Comparison with similar studies highlights the novelty of this framework. Unlike previous research, which often focuses on generalized seismic assessments, this study combines advanced spatial analysis with infrastructure-specific evaluations. By incorporating GIS, DBSCAN clustering, and a multi-criteria decision matrix, it bridges gaps in existing methodologies, offering a more targeted and actionable approach to seismic risk management. Despite its strengths, the framework has limitations that should be acknowledged. The reliability of the findings depends on the quality and completeness of the input data, including seismic hazard maps, historical earthquake records, and structural characteristics of PRS facilities. One of the key limitations is the lack of reliable data on the year of construction of PRSs in Tehran. The construction year is a crucial factor in seismic vulnerability assessments, as older facilities—particularly those built before modern seismic codes (1990)—tend to exhibit higher fragility. However, due to the absence of a comprehensive dataset on PRS construction years, this study relied on alternative structural parameters for evaluating PRS vulnerability. While these alternative indicators offer a practical approach, future studies would benefit from a more complete dataset that explicitly includes age-related deterioration and retrofitting history of PRSs. Additionally, the selection of DBSCAN parameters, such as epsilon (ϵ) and MinPts, introduces subjectivity into the clustering process, which may affect the classification of high-risk areas. Sensitivity analyses were conducted to optimize these parameters, but further refinement could enhance robustness. Another important consideration is the minimum data requirements necessary to apply this framework in other contexts. At a minimum, essential datasets should include seismic hazard information such as fault line locations, ground motion intensity maps, and historical earthquake records, along with infrastructure data on PRS locations, structural types, and operational parameters. Additional geospatial information, including population density, road networks, and land use classification, is also crucial to ensure a comprehensive risk assessment.

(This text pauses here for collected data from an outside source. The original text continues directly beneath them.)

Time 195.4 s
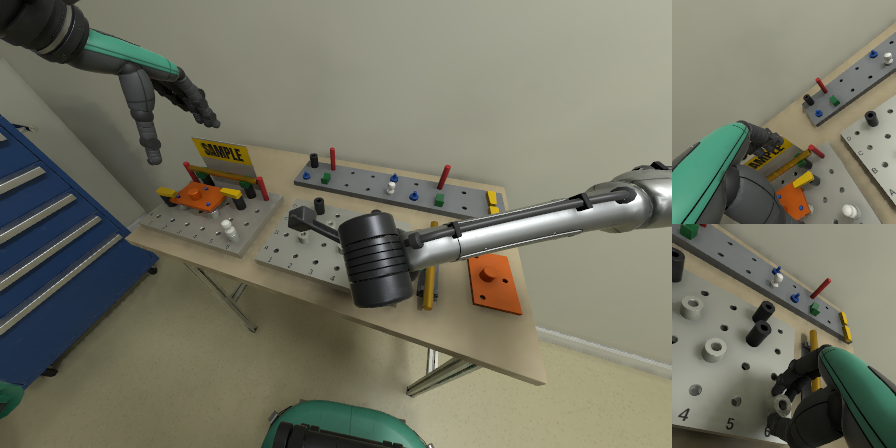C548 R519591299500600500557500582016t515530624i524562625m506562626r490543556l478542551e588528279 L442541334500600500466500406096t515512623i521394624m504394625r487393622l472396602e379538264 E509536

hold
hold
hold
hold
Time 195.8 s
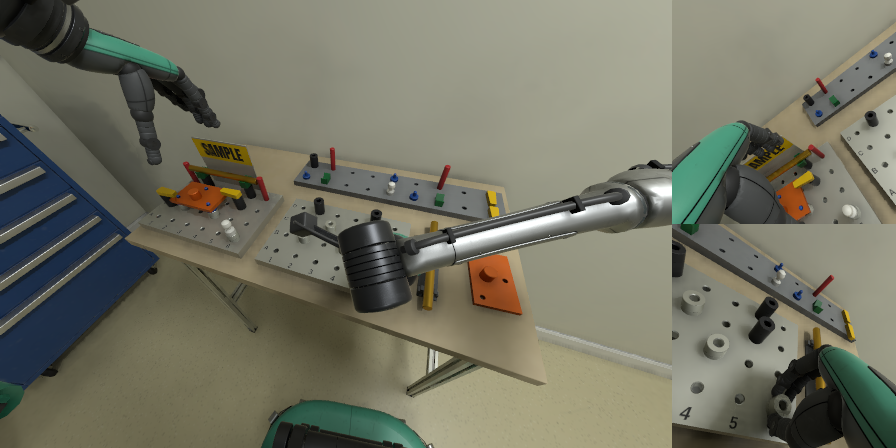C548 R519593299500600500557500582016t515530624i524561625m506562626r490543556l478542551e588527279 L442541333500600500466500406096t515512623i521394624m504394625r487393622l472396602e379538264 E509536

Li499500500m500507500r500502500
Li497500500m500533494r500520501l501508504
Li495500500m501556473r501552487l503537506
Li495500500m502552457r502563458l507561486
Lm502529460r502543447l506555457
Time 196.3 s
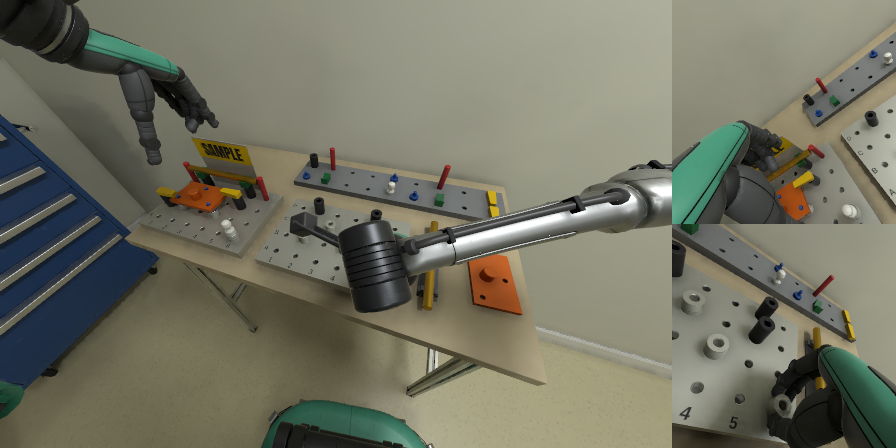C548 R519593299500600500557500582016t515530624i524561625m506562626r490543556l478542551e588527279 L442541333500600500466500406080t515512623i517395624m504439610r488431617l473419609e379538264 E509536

While the methodology is transferable to other regions or infrastructure types, the results of this study are specific to Tehran and should be adapted to account for differing geological and infrastructural contexts elsewhere. Future research could enhance the robustness of this framework by incorporating real-time seismic monitoring data, which would allow for dynamic updates to risk assessments. Expanding the application of this methodology to other types of critical infrastructure, such as transportation networks or water supply systems, would further strengthen urban resilience by providing a holistic approach to disaster preparedness. The development of machine learning-based approaches to optimize DBSCAN clustering and refine seismic vulnerability classifications could improve clustering accuracy and predictive modeling. Long-term evaluations of implemented mitigation measures would provide valuable insights into the practical effectiveness of the proposed framework. Additionally, acquiring and integrating historical construction data would significantly improve vulnerability modeling and provide a more accurate assessment of aging infrastructure. By addressing these future research areas, the proposed methodology can continue to evolve and contribute to seismic risk management strategies for urban infrastructure systems.

5 Conclusion

This study provides a novel and practical framework for assessing seismic vulnerabilities in urban infrastructure by integrating GIS, DBDM, and DBSCAN. The framework effectively combines advanced spatial analysis and decision-making tools to offer a reliable and detailed approach to seismic risk assessment. Its application to Tehran’s PRSs demonstrated the framework’s ability to identify high-risk zones and critical infrastructure requiring immediate attention.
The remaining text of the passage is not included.